Lyudmyla Borysova et al. Cell Calcium. 2018 Nov.

Abstract

The role of vascular gap junctions in the conduction of intercellular Ca2+ and vasoconstriction along small resistance arteries is not entirely understood. Some depolarizing agents trigger conducted vasoconstriction while others only evoke a local depolarization. Here we use a novel technique to investigate the temporal and spatial relationship between intercellular Ca2+ signals generated by smooth muscle action potentials (APs) and vasoconstriction in mesenteric resistance arteries (MA). Pulses of exogenous KCl to depolarize the downstream end (T1) of a 3 mm long artery increased intracellular Ca2+ associated with vasoconstriction. The spatial spread and amplitude of both depended on the duration of the pulse, with only a restricted non-conducting vasoconstriction to a 1 s pulse.

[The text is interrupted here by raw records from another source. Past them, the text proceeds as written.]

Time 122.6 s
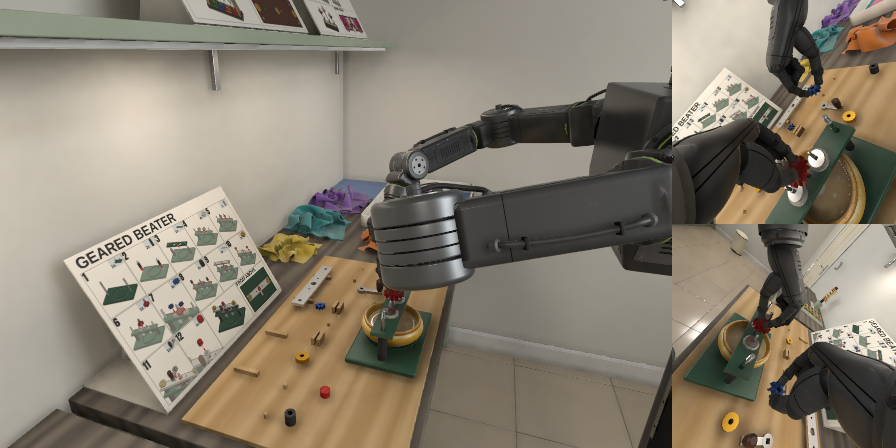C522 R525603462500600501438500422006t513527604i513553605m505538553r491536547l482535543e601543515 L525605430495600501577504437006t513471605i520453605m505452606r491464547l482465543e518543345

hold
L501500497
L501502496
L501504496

While blocking smooth muscle cell (SMC) K+ channels with TEA and activating L-type voltage-gated Ca2+ channels (VGCCs) with BayK 8644 spread was dramatically facilitated, so the 1 s pulse evoked intercellular Ca2+ waves and vasoconstriction that spread along an entire artery segment 3000 μm long. Ca2+ waves spread as nifedipine-sensitive Ca2+ spikes due to SMC action potentials, and evoked vasoconstriction. Both intercellular Ca2+ and vasoconstriction spread at circa 3 mm s-1 and were independent of the endothelium. The spread but not the generation of Ca2+ spikes was reversibly blocked by the gap junction inhibitor 18β-GA. Thus, smooth muscle gap junctions enable depolarization to spread along resistance arteries, and once regenerative Ca2+-based APs occur, spread along the entire length of an artery followed by widespread vasoconstriction.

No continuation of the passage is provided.